2.2. Data Storage and Persistence
First Principle: Data storage and persistence for ML fundamentally involve selecting the right storage solution based on data type, access patterns, scalability, and cost, ensuring data is durably and efficiently available throughout the ML lifecycle.
Once data is ingested into AWS, it needs to be stored in a way that supports its lifecycle within the ML workflow—from raw input to processed features to model artifacts. Different data types and access patterns require different storage solutions.
Key Concepts of Data Storage & Persistence for ML:
- Data Lake: A centralized repository that allows you to store all your structured and unstructured data at any scale. It can store data as is, without needing to first structure the data.
- Data Warehouse: A system used for reporting and data analysis, and is considered a core component of business intelligence. It's a central repository of integrated data from one or more disparate sources.
- NoSQL Database: Provides a mechanism for storage and retrieval of data that is modeled in means other than the tabular relations used in relational databases.
- Data Format: Choosing appropriate formats (e.g., Parquet, Avro, ORC for columnar; JSON for semi-structured; CSV for simple tabular). Columnar formats are often preferred for analytical workloads due to performance benefits.
- Access Patterns: How frequently and how the data will be accessed (e.g., streaming reads, random access, large scans).
- Cost: Balancing storage cost with access performance and durability.
AWS Services for Data Storage & Persistence in ML:
- Amazon S3 (Simple Storage Service): (Scalable object storage.) Ideal for building data lakes. Highly durable, scalable, cost-effective, and supports various storage classes for different access patterns. Used for raw data, processed data, and model artifacts.
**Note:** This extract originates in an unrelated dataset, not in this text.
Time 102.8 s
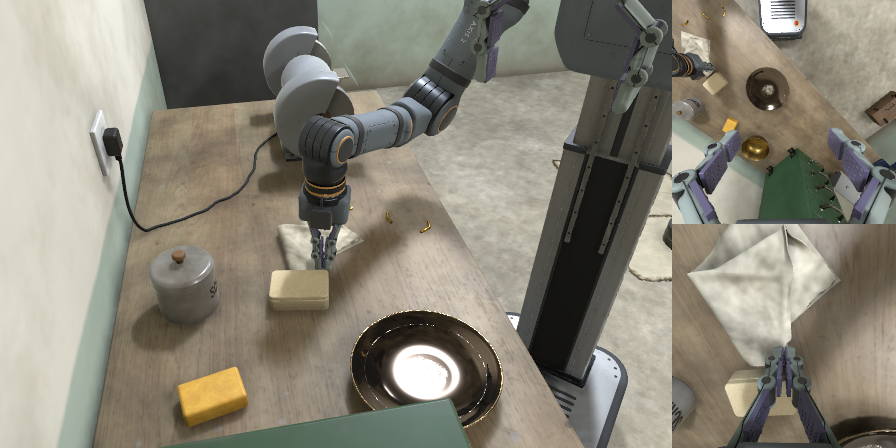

- Amazon Redshift: (Cloud data warehouse.) For structured, analytical data that requires complex SQL queries and aggregations. Well-suited for serving as a source for feature engineering or for storing aggregated results of ML predictions.
- Amazon DynamoDB: (NoSQL database service.) For key-value and document data models, offering single-digit millisecond latency at any scale. Ideal for storing and serving real-time features (e.g., a SageMaker Feature Store backend) or for low-latency inference results.
- Amazon DocumentDB (with MongoDB compatibility): (Managed MongoDB-compatible database.) For document data that requires flexible schema.
- Amazon ElastiCache: (Managed in-memory cache.) For caching frequently accessed features for extremely low-latency inference.
Scenario: You need to store vast amounts of raw, unstructured log data for future analysis, historical customer transaction data for complex SQL queries, and real-time user features for low-latency model inference.
Reflection Question: How does selecting the right data storage solution (e.g., Amazon S3 for a data lake, Amazon Redshift for a data warehouse, Amazon DynamoDB for real-time features) based on data type, access patterns, scalability, and cost fundamentally ensure data is durably and efficiently available throughout the ML lifecycle?